Prices are increasing at $3 \%$ per year. The following statement is incorrect. Provide the correct formula below for the percentage increase in prices over a decade. Prices change by $10 \cdot 3 \%=30 \%$ over a decade. NOTE: Enter the exact answer. The correct formula is $\%$.

Step 1 ：Given that prices are increasing at a rate of 3% per year, we are asked to find the percentage increase in prices over a decade.

Step 2 ：The initial statement suggests that the price change over a decade is simply 10 times the annual increase, which would be $10 \cdot 3 \% = 30 \%$. However, this is incorrect because it does not account for the compounding effect of the annual increases.

Step 3 ：The correct formula to calculate the percentage increase over a decade is \((1 + r)^t - 1\), where \(r\) is the annual increase rate and \(t\) is the time in years.
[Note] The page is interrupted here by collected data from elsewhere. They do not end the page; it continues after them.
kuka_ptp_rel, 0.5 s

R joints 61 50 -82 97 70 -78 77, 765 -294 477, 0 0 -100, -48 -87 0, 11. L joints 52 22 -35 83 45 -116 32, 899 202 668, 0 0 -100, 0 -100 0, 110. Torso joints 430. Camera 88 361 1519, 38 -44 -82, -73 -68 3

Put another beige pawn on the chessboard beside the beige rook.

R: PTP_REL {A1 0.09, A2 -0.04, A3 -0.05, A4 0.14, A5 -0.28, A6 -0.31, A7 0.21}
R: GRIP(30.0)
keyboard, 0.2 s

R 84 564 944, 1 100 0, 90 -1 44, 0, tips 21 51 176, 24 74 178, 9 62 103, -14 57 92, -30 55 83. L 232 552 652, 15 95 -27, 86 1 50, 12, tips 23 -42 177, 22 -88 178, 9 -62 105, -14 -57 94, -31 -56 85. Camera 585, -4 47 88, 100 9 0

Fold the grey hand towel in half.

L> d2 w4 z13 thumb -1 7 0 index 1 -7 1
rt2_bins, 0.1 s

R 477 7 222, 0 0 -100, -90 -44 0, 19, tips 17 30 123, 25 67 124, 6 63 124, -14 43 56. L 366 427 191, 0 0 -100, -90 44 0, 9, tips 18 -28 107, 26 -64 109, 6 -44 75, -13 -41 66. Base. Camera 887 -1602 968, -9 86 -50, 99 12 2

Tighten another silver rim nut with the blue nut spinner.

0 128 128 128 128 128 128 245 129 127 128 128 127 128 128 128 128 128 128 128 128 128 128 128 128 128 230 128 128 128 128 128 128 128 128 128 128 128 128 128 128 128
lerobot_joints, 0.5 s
Step 4 ：Substituting the given values, \(r = 0.03\) and \(t = 10\), into the formula, we get \((1 + 0.03)^{10} - 1\).

Step 5 ：Calculating the above expression, we find that the percentage increase in prices over a decade is approximately 34.39%.

Step 6 ：Final Answer: The correct formula for the percentage increase in prices over a decade is \(\boxed{34.39 \%}\).